Nem sempre, mas é habitual que a taxa fixa inicial seja um pouco mais alta do que a taxa variável inicial, porque a fixa incorpora a certeza de que não mudará durante todo o prazo. A variável costuma partir mais baixa porque parte do risco de subida é transferido para quem contrai o empréstimo.
Com que frequência se revê uma taxa variável?
Depende das condições acordadas em cada empréstimo, mas as revisões semestrais ou anuais são as mais habituais. Em cada revisão toma-se o valor atual do índice de referência e soma-se o spread fixo para calcular a nova taxa aplicável.
A prestação de um empréstimo variável pode descer?
Sim.
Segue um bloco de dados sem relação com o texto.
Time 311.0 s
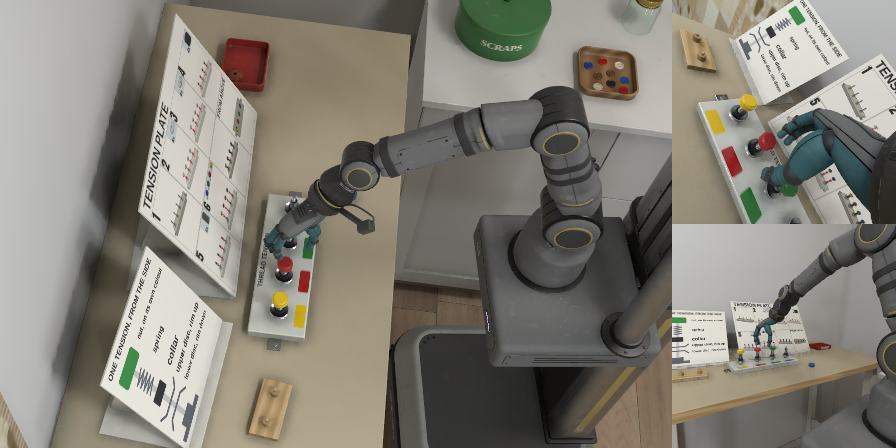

A taxa variável move-se em ambas as direções conforme evolui o índice de referência. Se esse índice descer no momento da revisão, a prestação do empréstimo também diminui, tal como pode subir se o índice subir.
O que acontece se eu escolher uma taxa fixa e depois o índice de referência descer muito?
A prestação do empréstimo fixo não se altera por esse motivo: mantém-se igual durante todo o prazo acordado, independentemente de como evoluem os índices de mercado. A estabilidade é precisamente a característica que define este tipo de taxa.
Os empréstimos mistos reduzem o risco de variação?
Reduzem-no durante o período em que se aplica a taxa fixa, mas não o eliminam: assim que esse período termina, o empréstimo passa a comportar-se como um variável e fica exposto aos mesmos movimentos do índice de referência que qualquer outro empréstimo desse tipo.